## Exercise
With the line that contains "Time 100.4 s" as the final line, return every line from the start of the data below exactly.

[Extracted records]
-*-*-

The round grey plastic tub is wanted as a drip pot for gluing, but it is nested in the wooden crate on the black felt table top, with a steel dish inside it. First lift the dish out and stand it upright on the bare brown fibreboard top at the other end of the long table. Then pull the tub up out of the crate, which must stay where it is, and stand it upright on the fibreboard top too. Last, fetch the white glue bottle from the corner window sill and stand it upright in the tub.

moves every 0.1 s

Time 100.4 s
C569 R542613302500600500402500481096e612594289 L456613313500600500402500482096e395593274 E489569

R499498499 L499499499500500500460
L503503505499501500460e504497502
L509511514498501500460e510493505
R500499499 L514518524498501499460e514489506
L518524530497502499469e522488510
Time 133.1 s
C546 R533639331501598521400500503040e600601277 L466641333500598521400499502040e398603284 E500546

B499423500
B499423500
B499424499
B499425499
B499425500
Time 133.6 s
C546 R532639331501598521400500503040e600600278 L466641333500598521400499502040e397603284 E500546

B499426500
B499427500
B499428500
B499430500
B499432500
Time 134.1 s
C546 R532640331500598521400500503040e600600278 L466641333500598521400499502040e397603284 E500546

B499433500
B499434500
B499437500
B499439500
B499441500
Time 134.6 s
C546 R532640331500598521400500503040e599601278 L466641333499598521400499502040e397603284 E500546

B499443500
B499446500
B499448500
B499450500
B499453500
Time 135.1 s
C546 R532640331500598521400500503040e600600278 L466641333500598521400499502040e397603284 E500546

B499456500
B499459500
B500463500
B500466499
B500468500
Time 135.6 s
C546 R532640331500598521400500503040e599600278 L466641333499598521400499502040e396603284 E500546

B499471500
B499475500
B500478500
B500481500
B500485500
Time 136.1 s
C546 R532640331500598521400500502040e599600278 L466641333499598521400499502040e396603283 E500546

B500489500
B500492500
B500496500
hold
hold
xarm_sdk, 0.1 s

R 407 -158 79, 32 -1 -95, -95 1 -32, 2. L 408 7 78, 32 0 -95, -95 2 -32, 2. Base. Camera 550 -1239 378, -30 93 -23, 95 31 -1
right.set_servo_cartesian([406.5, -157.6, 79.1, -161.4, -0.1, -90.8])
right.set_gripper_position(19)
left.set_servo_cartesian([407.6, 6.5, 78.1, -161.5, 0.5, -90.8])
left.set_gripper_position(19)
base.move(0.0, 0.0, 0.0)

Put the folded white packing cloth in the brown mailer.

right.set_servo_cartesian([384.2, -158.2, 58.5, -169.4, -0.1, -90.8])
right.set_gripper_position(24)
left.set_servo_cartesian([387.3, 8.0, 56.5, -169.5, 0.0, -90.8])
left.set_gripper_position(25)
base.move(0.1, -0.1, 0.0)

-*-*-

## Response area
The round grey plastic tub is wanted as a drip pot for gluing, but it is nested in the wooden crate on the black felt table top, with a steel dish inside it. First lift the dish out and stand it upright on the bare brown fibreboard top at the other end of the long table. Then pull the tub up out of the crate, which must stay where it is, and stand it upright on the fibreboard top too. Last, fetch the white glue bottle from the corner window sill and stand it upright in the tub.

moves every 0.1 s

Time 100.4 s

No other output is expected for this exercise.